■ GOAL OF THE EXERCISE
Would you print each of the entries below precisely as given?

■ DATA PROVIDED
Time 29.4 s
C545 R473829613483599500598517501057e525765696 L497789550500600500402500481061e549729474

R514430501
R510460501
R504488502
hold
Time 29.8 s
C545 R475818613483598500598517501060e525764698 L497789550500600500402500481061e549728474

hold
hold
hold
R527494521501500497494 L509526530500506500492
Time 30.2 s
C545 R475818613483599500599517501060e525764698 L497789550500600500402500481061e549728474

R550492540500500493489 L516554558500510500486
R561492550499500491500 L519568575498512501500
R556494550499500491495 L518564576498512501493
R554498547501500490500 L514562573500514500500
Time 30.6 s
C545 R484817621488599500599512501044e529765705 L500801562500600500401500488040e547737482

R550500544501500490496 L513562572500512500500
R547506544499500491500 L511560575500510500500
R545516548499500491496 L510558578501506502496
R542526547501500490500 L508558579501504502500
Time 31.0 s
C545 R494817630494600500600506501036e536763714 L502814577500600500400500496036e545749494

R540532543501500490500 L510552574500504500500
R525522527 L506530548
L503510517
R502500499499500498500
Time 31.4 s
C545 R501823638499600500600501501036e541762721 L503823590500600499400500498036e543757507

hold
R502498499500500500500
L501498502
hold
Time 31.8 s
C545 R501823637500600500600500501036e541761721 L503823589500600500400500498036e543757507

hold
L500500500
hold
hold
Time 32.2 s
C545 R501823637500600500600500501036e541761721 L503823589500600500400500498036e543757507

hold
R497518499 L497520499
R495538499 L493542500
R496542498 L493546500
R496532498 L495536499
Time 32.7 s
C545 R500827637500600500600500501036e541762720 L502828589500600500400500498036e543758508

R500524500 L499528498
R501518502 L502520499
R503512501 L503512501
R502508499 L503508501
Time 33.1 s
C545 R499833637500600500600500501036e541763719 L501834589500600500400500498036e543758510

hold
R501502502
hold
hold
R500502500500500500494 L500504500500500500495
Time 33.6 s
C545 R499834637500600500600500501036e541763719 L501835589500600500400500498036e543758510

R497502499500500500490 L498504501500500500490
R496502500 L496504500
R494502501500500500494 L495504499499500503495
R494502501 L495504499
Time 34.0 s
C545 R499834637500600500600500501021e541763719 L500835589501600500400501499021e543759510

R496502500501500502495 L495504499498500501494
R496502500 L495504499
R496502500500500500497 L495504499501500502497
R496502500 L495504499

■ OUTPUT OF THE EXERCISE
Time 29.4 s
C545 R473829613483599500598517501057e525765696 L497789550500600500402500481061e549729474

R514430501
R510460501
R504488502
hold
Time 29.8 s
C545 R475818613483598500598517501060e525764698 L497789550500600500402500481061e549728474

hold
hold
hold
R527494521501500497494 L509526530500506500492
Time 30.2 s
C545 R475818613483599500599517501060e525764698 L497789550500600500402500481061e549728474

R550492540500500493489 L516554558500510500486
R561492550499500491500 L519568575498512501500
R556494550499500491495 L518564576498512501493
R554498547501500490500 L514562573500514500500
Time 30.6 s
C545 R484817621488599500599512501044e529765705 L500801562500600500401500488040e547737482

R550500544501500490496 L513562572500512500500
R547506544499500491500 L511560575500510500500
R545516548499500491496 L510558578501506502496
R542526547501500490500 L508558579501504502500
Time 31.0 s
C545 R494817630494600500600506501036e536763714 L502814577500600500400500496036e545749494

R540532543501500490500 L510552574500504500500
R525522527 L506530548
L503510517
R502500499499500498500
Time 31.4 s
C545 R501823638499600500600501501036e541762721 L503823590500600499400500498036e543757507

hold
R502498499500500500500
L501498502
hold
Time 31.8 s
C545 R501823637500600500600500501036e541761721 L503823589500600500400500498036e543757507

hold
L500500500
hold
hold
Time 32.2 s
C545 R501823637500600500600500501036e541761721 L503823589500600500400500498036e543757507

hold
R497518499 L497520499
R495538499 L493542500
R496542498 L493546500
R496532498 L495536499
Time 32.7 s
C545 R500827637500600500600500501036e541762720 L502828589500600500400500498036e543758508

R500524500 L499528498
R501518502 L502520499
R503512501 L503512501
R502508499 L503508501
Time 33.1 s
C545 R499833637500600500600500501036e541763719 L501834589500600500400500498036e543758510

hold
R501502502
hold
hold
R500502500500500500494 L500504500500500500495
Time 33.6 s
C545 R499834637500600500600500501036e541763719 L501835589500600500400500498036e543758510

R497502499500500500490 L498504501500500500490
R496502500 L496504500
R494502501500500500494 L495504499499500503495
R494502501 L495504499
Time 34.0 s
C545 R499834637500600500600500501021e541763719 L500835589501600500400501499021e543759510

R496502500501500502495 L495504499498500501494
R496502500 L495504499
R496502500500500500497 L495504499501500502497
R496502500 L495504499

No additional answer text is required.